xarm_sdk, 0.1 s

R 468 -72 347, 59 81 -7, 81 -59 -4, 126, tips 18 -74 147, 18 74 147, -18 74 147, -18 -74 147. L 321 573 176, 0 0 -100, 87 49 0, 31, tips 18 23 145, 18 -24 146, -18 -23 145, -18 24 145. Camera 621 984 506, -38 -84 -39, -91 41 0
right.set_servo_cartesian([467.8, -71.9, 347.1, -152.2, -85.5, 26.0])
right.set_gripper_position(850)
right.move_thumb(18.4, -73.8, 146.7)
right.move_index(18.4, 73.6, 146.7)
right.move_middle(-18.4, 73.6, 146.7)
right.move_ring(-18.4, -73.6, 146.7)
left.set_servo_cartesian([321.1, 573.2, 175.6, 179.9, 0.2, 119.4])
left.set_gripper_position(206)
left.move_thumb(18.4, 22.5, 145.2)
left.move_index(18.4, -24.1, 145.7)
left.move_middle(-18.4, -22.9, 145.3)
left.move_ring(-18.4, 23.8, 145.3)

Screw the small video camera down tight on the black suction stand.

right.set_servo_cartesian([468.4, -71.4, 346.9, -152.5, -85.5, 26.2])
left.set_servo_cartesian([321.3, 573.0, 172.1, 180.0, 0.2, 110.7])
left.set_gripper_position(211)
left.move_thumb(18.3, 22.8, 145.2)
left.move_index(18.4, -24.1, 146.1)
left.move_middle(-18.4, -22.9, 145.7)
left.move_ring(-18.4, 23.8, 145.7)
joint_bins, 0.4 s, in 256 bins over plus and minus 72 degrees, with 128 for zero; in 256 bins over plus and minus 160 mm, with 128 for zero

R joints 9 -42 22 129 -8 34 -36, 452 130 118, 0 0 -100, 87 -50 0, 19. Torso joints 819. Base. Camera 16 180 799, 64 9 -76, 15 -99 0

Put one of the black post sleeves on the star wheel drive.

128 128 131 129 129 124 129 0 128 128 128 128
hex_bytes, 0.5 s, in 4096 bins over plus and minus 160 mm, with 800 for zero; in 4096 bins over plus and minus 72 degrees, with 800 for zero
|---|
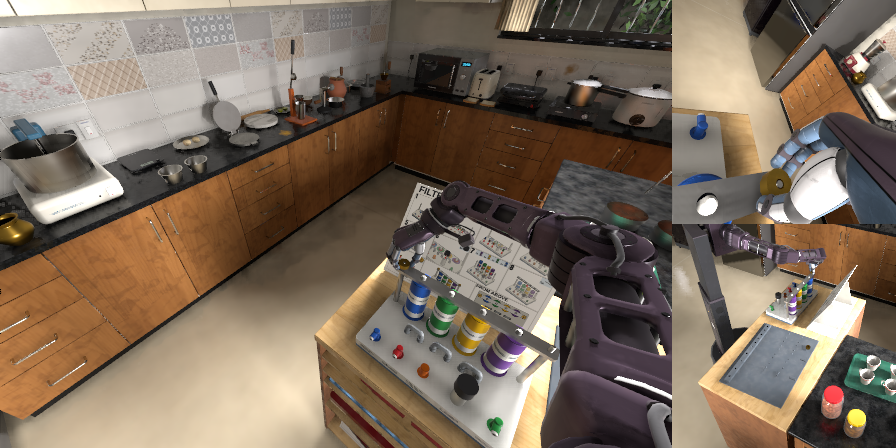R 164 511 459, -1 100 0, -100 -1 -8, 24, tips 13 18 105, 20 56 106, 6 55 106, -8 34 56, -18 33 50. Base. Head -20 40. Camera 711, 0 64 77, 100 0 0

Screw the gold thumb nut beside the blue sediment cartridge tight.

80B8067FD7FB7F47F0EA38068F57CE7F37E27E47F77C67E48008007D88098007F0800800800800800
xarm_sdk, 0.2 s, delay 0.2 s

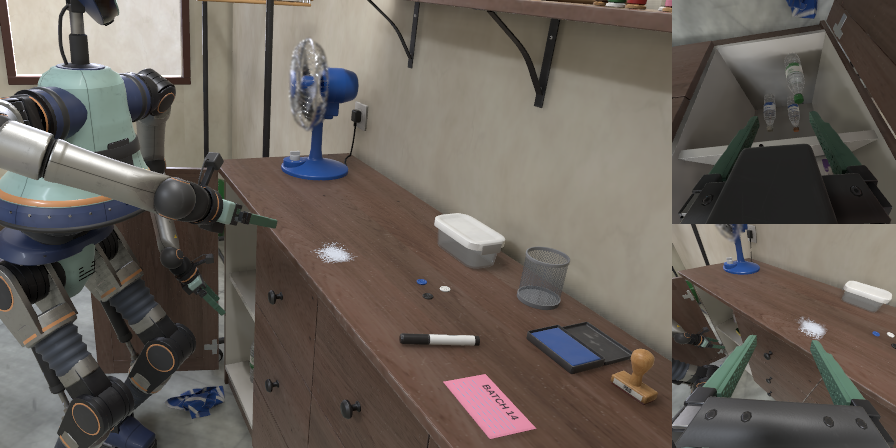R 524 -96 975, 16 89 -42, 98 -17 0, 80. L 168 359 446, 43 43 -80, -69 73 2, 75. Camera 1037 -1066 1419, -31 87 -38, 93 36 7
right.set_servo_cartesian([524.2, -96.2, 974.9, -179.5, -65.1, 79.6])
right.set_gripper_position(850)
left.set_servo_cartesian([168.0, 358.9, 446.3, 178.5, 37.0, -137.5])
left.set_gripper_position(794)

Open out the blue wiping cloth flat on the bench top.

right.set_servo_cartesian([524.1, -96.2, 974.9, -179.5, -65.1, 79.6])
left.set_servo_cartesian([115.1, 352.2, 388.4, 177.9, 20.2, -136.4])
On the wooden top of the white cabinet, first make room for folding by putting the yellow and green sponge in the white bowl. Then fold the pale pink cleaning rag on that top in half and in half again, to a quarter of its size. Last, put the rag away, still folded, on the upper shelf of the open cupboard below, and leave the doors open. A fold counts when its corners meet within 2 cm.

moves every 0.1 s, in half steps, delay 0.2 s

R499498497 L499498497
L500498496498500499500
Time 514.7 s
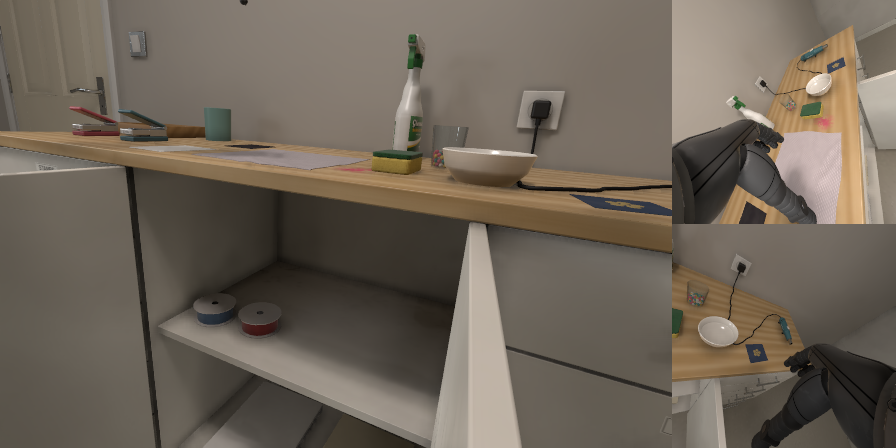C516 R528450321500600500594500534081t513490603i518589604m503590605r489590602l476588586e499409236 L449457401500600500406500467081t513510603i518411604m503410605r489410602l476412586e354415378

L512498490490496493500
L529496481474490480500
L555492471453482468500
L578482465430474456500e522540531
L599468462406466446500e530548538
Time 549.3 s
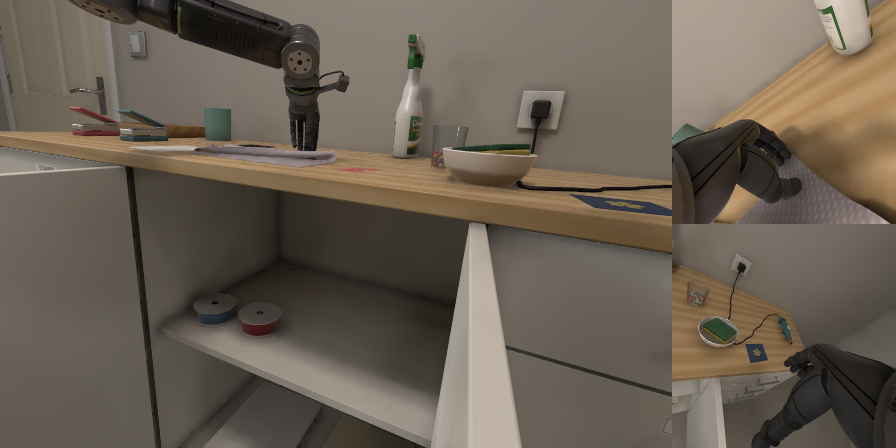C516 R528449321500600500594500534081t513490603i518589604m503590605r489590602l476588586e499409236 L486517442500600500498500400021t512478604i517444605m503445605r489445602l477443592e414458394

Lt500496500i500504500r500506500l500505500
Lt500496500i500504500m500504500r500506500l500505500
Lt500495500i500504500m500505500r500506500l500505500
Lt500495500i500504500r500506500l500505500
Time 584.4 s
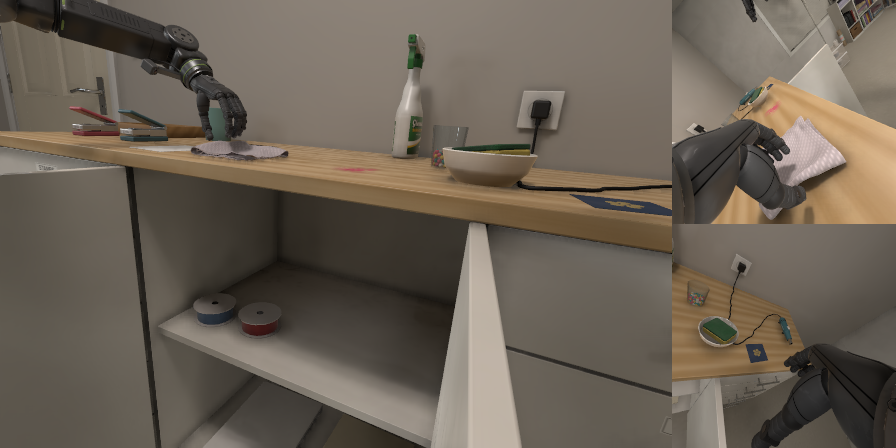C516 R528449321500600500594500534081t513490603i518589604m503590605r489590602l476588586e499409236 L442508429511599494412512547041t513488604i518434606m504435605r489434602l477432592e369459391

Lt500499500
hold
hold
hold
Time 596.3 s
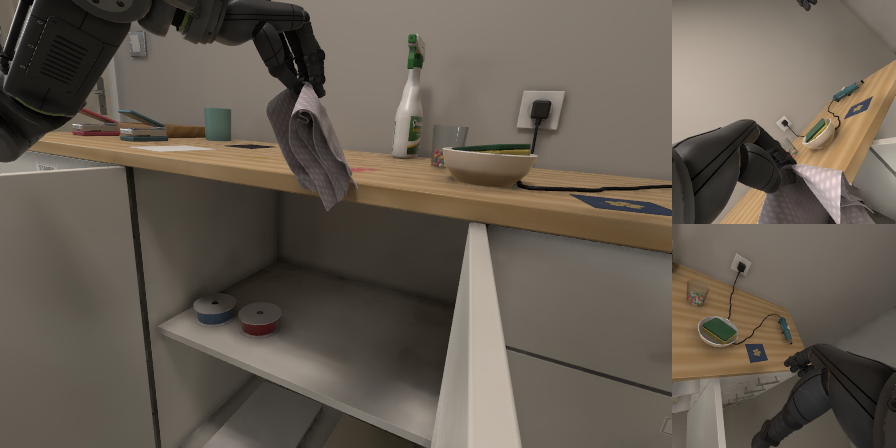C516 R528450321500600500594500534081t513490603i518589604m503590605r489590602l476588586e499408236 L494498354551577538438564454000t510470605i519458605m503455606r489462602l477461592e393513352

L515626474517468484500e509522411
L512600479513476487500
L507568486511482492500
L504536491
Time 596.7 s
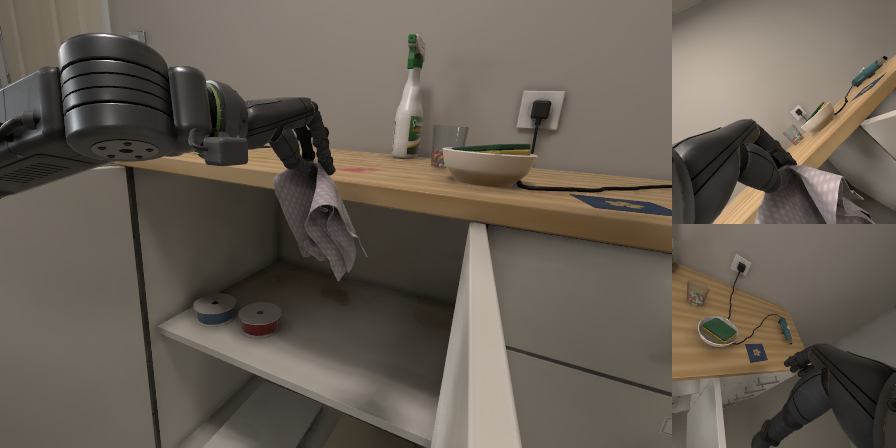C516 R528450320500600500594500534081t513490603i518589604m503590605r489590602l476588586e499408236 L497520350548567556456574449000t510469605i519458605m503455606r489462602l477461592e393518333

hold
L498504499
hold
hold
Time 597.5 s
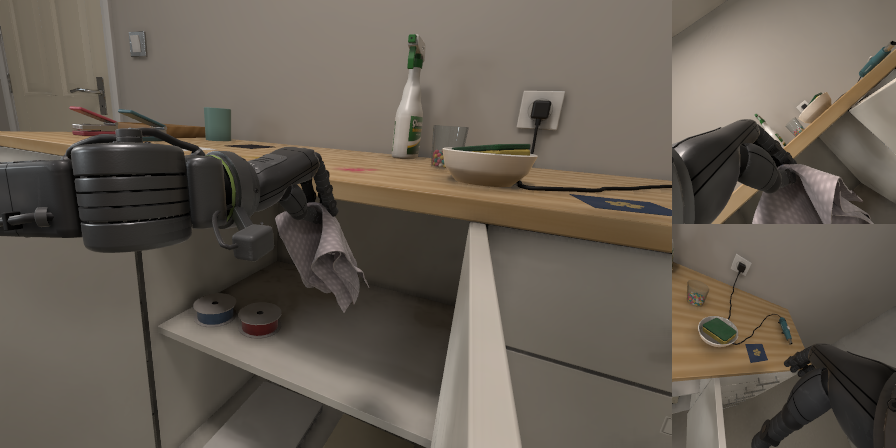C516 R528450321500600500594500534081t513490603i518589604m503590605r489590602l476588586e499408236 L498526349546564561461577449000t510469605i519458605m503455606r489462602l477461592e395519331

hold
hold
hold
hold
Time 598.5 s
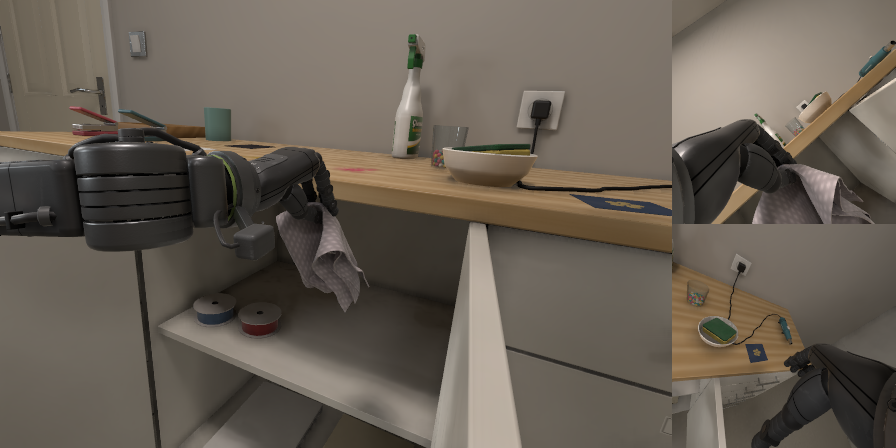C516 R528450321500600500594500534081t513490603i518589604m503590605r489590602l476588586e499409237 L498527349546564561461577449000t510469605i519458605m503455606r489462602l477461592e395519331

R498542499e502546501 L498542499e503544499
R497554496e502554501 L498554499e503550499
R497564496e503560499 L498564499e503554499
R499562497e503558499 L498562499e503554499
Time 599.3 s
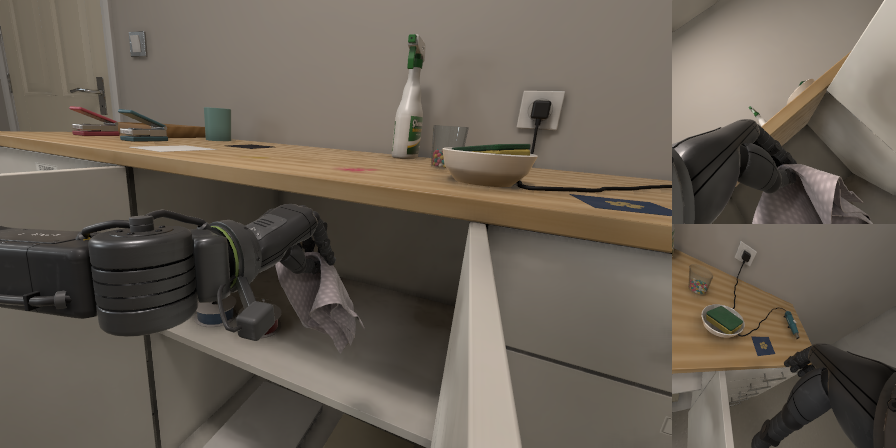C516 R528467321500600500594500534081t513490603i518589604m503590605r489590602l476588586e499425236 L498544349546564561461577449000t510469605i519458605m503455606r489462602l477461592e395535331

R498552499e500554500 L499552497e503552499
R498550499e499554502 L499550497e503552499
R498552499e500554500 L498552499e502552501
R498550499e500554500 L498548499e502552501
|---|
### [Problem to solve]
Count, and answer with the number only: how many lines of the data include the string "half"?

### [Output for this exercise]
2